As consequências deste processo de elisão fiscal que já mal se distingue da evasão fiscal, que é ilegal, são extremamente graves, pois põem em causa a justiça fiscal e social num mundo marcado pela globalização neoliberal em que o nivelamento por baixo dos impostos diretos, em particular dos que incidem sobre os lucros das grandes sociedades, dos grandes patrimónios imobiliários e mobiliários e também dos impostos sucessórios, contribui para debilitar cada vez a progressividade fiscal e tributária. De facto, a redução da carga fiscal sobre os rendimentos dos mais abastados, acaba por desencadear um processo perverso que liberta os ‘males’ da caixa de Pandora: incidência predominante dos impostos diretos sobre as classes médias e as classes trabalhadoras que sustentam as receitas fiscais, aumento dos impostos indiretos que pesam mais sobre estas classes do que sobre as primeiras, quebra generalizada da procura global em consequência da redução da capacidade aquisitiva da maioria dos cidadãos e tendência crescente para a criação de impostos únicos sobre o rendimento coletável (flat taxes), que já existem em alguns países, reduções das receitas fiscais para financiar as políticas redistributivas de um Estado social cada vez mais debilitado e endividado.
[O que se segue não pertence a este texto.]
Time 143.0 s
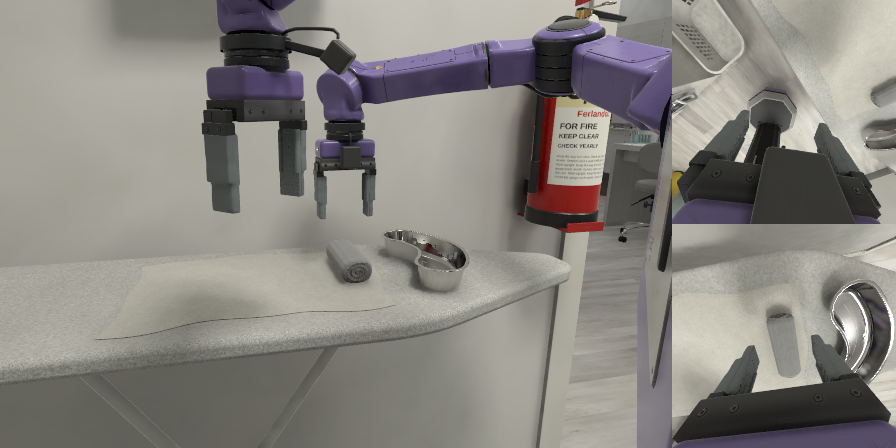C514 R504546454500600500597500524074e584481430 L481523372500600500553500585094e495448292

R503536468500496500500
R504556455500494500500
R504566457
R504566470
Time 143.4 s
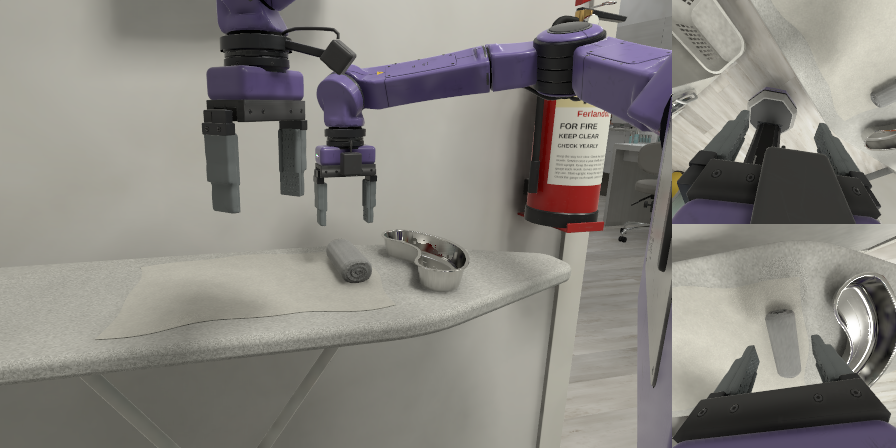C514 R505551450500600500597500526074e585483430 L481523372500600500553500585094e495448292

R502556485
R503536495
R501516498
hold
Numa palavra, aumento cada vez maior das desigualdades sociais e económicas.
As alternativas a esta situação insustentável a médio e a longo prazo são fundamentalmente de natureza política, embora no atual contexto sejam extremamente difíceis, pois devem envolver medidas a contra corrente do neoliberalismo dominante. Assim, a tentativa de criar uma maior harmonização fiscal a nível global – cujo primeiro passo, manifestamente insuficiente no atual contexto, foi a criação de uma taxa mínima global de 15% sobre os lucros das sociedades – só terá viabilidade se, antes de tudo, a nível de cada país, se tomarem medidas de englobamento dos rendimentos, já que é inaceitável que os impostos sobre os lucros das sociedades continuem na maior parte dos países a basearem-se numa ‘flat tax’ que beneficia sobretudo os das grandes sociedades em detrimento das pequenas e médias empresas. Em seguida, a obrigatoriedade declarativa dos rendimentos que se pretende transferir para o exterior, em particular para offshores, não deve ser meramente formal, mas implicar um aumento da tributação à saída que se revele fortemente desincentivadora. Por fim, penalização dos países que se regem pelos ditames da ‘competitividade fiscal’ através do aumento do imposto sobre os lucros das sociedades que deverá passar dos 15% atuais para, no mínimo, 25%, como defende o economista Joseph Stiglitz, prémio Nobel da Economia, ou para um valor que deverá ser superior ao dos países, como a Irlanda e o Luxemburgo, com impostos mais baixos sobre as sociedades estrangeiras domiciliadas. Só assim, se poderá começar a luz ao fundo do túnel e, consequentemente, iniciar a reversão dos malefícios libertados pela caixa de Pandora.